The following example should run with the data in tests/test_data. The example can be run with python example.py

# We import the main classes from the module
from archives_org_latin_toolkit import Repo, Metadata
from pprint import pprint

# We initiate a Metadata object and a Repo object
metadata = Metadata("./test/test_data/latin_metadata.csv")
# We want the text to be set in lowercase
repo = Repo("./test/test_data/archive_org_latin/", metadata=metadata, lowercase=True)

# We define a list of token we want to search for
tokens = ["ecclesiastico", "ecclesia", "ecclesiis"]

# We instantiate a result storage
results = []

# We iter over text having those tokens :
# Note that we need to "unzip" the list
# Make multiprocess lower if you want to use less processor. Use None to use one processor only
for text_matching in repo.find(*tokens, multiprocess=4):

    # For each text, we iter over embeddings found in the text
    # We want 3 words left, 3 words right,
    # and we want to keep the original token (Default behaviour)
    for embedding in text_matching.find_embedding(*tokens, window=3, ignore_center=False):
        # We add it to the results
        results.append(embedding)

# We print the result (list of list of strings)
pprint(results)

Contents

Archives.org Latin Toolkit Documentation

Classes

class archives_org_latin_toolkit.Metadata(csv_file)[source]

Bases: object

Metadata object for a file

Parameters:csv_file (str) – Path to the CSV file to parse
getDate(identifier)[source]

Get the date of a text given its identifier

Parameters:identifier (str) – Filename or identifier
Returns:Date of composition
Return type:int
class archives_org_latin_toolkit.Text(file, metadata=None, lowercase=False)[source]

Bases: object

Text reading object for archive_org

Parameters:
  • file (str) – File path
  • metadata (Metadata) – Metadata registry
  • lowercase (bool) – Clean Text will be in lowercase
Variables:
  • name – Name of the file
  • composed – Date of composition
clean

Clean version of the text : normalized space, remove new line, dehyphenize, remove punctuation and number.

cleanUp()[source]

Clean textual information and free RAM

composed
find_embedding(*strings, window=50, ignore_center=False, memory_efficient=True)[source]

Check if given string is in the file

Parameters:
  • strings – Strings as multiple arguments
  • window – Number of lines to retrieve
  • ignore_center – Remove the word found from the embedding
has_strings(*strings)[source]

Check if given string is in the file

Parameters:strings – Strings as multiple arguments
Returns:If found, return True
Return type:bool
name
random_embedding(grab, window=50, avoid=None, memory_efficient=True, _taken=None, _generator=True)[source]

Search for random sentences in the text.
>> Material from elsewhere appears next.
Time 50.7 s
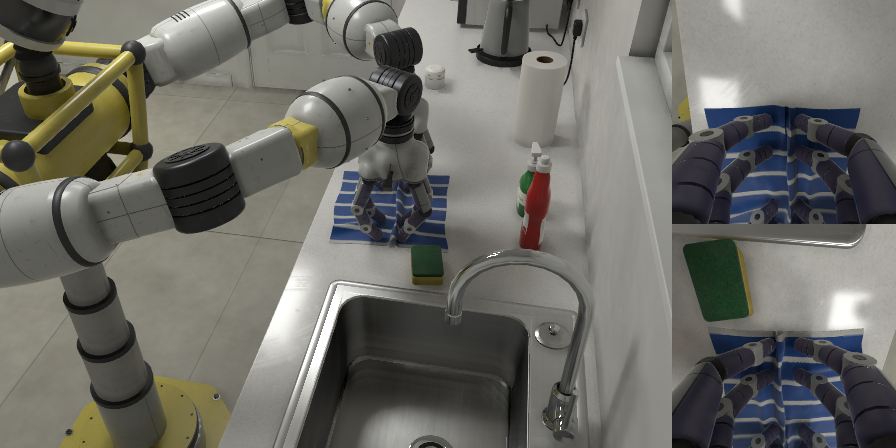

Can avoid certain words

Parameters:
  • grab (int) – Number of random sequence to retrieve
  • window (int) – Number of lines to retrieve
  • avoid – List of lemmas NOT TO be included in random
  • _taken – Used internally to check we do not sample with the same element again
  • _generator – If set to True, returns the window and its index in the text
Returns:

Generator with random texts

Note

Right now, new window found are not added to _taken, which is problematic

raw
class archives_org_latin_toolkit.Repo(directory, metadata=None, lowercase=False)[source]

Bases: object

Repo reading object for archive_org

Parameters:
  • file (str) – File path
  • metadata (Metadata) – Metadata registry
  • lowercase (bool) – Clean Text will be in lowercase
find(*strings, multiprocess=None, memory_efficient=True)[source]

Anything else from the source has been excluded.